Doch noch mal zurück zu den Innereien des Elektro-Megane. Autocar meldete im September 2025, der Elektro-Megane solle 2026 als sportlicher Hot Hatch neu positioniert werden. Man prüfe eine Sportvariante, sagte Renault-Markenchef Fabrice Cambolive damals. Die britischen Kollegen halten es für möglich, dass der 320 kW starke Allradantrieb aus dem Nissan Ariya Nismo übernommen werden könnte; der Sport-Nissan beruht bekanntlich auf der gleichen Plattform (AmpR Medium, neuerdings RGEV Medium genannt). Ob es sich wirklich um ein RS-Modell handeln wird oder um ein Alpine-Modell, ist nach dem Bericht noch nicht ausgemacht.

Dass 2026 eine größere Batterie im Megane eingeführt wird, bestätigte auch Cambolive. Laut dem Autocar-Artikel könnte es sich um den 87-kWh-Akku aus dem Ariya Nismo und Scenic handeln. Das halten wir für zweifelhaft, denn beide Modelle haben einen rund zehn Zentimeter längeren Radstand als der Megane – der 87-kWh-Akku dürfte schlicht keinen Platz im Megane haben.

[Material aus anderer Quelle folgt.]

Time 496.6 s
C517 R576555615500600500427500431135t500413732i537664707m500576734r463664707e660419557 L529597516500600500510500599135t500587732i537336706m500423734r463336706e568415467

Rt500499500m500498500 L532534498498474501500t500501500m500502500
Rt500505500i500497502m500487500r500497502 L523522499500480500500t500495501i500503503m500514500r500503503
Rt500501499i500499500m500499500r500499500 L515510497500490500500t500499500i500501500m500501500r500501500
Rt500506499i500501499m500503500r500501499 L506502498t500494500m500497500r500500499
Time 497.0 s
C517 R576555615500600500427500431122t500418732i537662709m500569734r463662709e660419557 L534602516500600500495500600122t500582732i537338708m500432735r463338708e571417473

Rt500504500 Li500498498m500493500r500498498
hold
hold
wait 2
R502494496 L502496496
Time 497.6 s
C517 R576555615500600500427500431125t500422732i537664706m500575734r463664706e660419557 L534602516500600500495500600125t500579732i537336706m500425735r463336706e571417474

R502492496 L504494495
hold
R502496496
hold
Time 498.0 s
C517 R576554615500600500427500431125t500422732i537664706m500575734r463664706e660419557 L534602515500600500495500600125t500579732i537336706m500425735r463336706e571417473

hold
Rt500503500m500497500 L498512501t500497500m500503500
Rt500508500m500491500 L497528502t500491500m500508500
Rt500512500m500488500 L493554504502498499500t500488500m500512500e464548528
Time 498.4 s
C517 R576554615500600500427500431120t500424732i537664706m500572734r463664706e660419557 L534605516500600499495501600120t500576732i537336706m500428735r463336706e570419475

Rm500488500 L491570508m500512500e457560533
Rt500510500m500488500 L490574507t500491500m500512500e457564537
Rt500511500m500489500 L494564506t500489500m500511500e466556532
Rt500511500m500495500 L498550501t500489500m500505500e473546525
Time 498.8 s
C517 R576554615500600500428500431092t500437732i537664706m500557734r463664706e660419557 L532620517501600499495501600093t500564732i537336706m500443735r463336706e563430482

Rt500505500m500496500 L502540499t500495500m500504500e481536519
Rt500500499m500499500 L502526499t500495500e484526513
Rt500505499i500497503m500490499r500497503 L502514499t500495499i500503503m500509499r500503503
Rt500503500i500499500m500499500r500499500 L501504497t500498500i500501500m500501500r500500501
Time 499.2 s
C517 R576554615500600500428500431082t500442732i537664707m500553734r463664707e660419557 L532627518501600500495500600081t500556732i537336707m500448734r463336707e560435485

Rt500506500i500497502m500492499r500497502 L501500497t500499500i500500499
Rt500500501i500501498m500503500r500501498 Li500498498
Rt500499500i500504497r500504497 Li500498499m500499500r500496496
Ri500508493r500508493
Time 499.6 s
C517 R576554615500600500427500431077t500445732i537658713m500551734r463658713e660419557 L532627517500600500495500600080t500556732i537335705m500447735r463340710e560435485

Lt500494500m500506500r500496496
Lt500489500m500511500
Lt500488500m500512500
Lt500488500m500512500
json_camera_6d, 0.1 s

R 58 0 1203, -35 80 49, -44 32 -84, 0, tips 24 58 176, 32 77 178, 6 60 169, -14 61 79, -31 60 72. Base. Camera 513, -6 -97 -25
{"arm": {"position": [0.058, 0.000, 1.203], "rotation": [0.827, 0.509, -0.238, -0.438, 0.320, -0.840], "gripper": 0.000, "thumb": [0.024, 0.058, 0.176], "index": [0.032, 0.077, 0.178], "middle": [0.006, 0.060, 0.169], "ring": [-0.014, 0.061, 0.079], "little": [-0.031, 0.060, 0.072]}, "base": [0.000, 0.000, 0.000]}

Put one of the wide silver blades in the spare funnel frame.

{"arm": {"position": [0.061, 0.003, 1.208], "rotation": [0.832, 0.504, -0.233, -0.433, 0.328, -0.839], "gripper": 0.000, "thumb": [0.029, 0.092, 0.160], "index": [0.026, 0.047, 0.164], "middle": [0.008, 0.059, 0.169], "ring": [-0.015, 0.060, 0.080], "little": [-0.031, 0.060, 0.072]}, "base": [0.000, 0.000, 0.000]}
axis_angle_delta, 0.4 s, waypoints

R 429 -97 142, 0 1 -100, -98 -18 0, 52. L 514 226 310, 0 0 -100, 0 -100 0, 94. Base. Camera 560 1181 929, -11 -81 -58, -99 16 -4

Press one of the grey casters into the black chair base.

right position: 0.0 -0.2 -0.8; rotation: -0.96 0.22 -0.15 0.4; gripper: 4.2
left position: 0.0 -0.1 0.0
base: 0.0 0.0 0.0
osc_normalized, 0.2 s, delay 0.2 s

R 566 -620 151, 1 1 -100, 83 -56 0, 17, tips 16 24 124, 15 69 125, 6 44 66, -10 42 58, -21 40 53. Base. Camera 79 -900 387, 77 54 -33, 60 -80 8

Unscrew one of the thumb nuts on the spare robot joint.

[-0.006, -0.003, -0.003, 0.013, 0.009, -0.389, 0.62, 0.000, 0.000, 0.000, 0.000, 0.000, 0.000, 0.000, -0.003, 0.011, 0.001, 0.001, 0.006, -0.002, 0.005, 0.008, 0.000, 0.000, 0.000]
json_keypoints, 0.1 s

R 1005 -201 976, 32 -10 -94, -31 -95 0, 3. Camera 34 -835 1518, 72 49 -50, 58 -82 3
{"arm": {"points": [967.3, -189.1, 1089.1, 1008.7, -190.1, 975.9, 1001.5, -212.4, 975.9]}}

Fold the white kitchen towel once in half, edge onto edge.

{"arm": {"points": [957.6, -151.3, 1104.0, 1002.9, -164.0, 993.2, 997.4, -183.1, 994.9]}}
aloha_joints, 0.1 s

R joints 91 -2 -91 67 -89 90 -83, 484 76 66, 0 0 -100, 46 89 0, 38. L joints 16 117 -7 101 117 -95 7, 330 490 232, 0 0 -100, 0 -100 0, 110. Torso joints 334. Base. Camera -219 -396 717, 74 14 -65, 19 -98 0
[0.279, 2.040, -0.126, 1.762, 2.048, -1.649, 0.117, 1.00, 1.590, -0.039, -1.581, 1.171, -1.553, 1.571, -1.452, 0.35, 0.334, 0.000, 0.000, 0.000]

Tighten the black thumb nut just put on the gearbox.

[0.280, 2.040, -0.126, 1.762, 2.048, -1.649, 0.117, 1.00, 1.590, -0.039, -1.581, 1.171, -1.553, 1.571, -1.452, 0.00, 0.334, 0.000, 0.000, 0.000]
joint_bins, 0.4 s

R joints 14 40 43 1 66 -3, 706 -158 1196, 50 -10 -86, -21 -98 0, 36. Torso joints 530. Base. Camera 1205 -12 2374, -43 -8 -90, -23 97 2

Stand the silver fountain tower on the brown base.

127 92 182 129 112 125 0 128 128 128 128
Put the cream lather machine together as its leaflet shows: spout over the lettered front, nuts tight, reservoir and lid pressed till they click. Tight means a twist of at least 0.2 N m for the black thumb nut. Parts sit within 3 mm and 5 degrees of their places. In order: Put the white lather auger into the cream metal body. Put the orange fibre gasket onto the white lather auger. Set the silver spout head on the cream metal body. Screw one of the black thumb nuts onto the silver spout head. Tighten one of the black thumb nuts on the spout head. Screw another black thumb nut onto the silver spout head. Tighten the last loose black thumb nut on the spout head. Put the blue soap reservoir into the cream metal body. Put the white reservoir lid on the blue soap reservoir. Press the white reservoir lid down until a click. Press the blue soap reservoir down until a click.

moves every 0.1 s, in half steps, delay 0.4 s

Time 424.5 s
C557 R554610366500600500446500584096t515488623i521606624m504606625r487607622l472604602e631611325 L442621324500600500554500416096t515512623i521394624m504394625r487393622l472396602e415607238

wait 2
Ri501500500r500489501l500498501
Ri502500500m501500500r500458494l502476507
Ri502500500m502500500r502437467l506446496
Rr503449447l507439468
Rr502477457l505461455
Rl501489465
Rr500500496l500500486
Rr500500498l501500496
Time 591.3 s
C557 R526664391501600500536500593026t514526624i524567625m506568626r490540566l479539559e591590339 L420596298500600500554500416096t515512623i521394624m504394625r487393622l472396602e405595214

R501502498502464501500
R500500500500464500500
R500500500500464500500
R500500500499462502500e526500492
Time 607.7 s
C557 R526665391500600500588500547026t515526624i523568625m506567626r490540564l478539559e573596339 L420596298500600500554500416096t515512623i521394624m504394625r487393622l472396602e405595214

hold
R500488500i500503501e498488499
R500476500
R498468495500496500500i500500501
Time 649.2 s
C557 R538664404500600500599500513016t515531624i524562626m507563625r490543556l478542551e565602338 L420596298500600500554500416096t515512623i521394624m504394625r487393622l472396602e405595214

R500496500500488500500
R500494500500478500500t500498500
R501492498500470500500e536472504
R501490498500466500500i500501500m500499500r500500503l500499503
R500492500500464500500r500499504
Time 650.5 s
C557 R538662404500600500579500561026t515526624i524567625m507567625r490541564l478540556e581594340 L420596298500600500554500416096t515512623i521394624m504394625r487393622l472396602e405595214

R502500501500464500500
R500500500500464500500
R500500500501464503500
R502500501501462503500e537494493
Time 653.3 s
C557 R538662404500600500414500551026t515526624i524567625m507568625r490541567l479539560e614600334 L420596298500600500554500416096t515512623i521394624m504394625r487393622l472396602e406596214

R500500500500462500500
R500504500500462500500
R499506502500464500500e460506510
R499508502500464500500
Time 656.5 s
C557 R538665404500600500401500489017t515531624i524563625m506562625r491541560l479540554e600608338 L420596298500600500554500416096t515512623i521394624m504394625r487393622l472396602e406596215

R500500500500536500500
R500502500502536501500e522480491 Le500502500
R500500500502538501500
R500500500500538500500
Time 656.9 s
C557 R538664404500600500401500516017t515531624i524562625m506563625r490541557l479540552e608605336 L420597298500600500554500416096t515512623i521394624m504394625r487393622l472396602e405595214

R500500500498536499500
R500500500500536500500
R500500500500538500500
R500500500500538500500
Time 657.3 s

800-Volt-Plattform RGEV Medium 2.0 des Renault-Konzerns

Die neue 00-Volt-Plattform RGEV Medium 2.0 ermöglicht auch Range-Extender-Modelle mit einem Verbrenner an der Vorderachse (hier rechts im Bild) und einem Elektromotor hinten

Bild von: Renault

Auch über einen Range-Extender im Megane wird geredet. Die Onlineausgabe von Auto Motor und Sport berichtete im November 2025, der neue Konzernchef François Provost habe dies bestätigt. Allerdings nicht für das Facelift von 2026, sondern für die nächste Generation. Eine neue, gemeinsame Plattform solle dann Megane und Scenic mit den Baureihen Austral, Espace und Rafale zusammenführen. Gut möglich, dass es sich dabei um die im März vorgestellte 800-Volt-Plattform RGEV Medium 2.0 handelt. Damals wurde auch eine Range-Extender-Variante erwähnt. Aber all das dürfte erst 2028 kommen, nicht schon beim Facelift.

Unter dem Strich

Es lohnt sich doch immer wieder, sich mit Erlkönigen zu beschäftigen – auch wenn sie auf den ersten Blick wenig Neues zeigen. Was haben wir gelernt? Nun, der Elektro-Megane bekommt im Sommer 2026 ein Facelift. Dazu gehört eine neue Lichtsignatur mit einer Art Pixeloptik vorne und hinten. Die Batterie mit bisher 60 kWh dürfte etwas größer werden, aber ziemlich sicher keine 87 kWh bieten wie der Scenic Long Range. Denn trotz gleicher Plattform ist der Megane nun mal deutlich kleiner. Bei einem Radstand von 2,69 Meter muss man sich nicht wundern, dass keine große Batterie hineinpasst.

In ein paar Jahren aber – frühestens 2028 – wird der Megane wohl auf die 800-Volt-Plattform RGEV Medium 2.0 gestellt. Dann wird das Füllhorn ausgeschüttet, mit einem neuen 202-kW-Motor, schnellem Laden und bis zu 750 km Reichweite. Bis dahin soll das Facelift den Megane im Spiel halten. Ob das mit Reichweiten von vermutlich wenig mehr als 500 km gelingt, sei dahingestellt.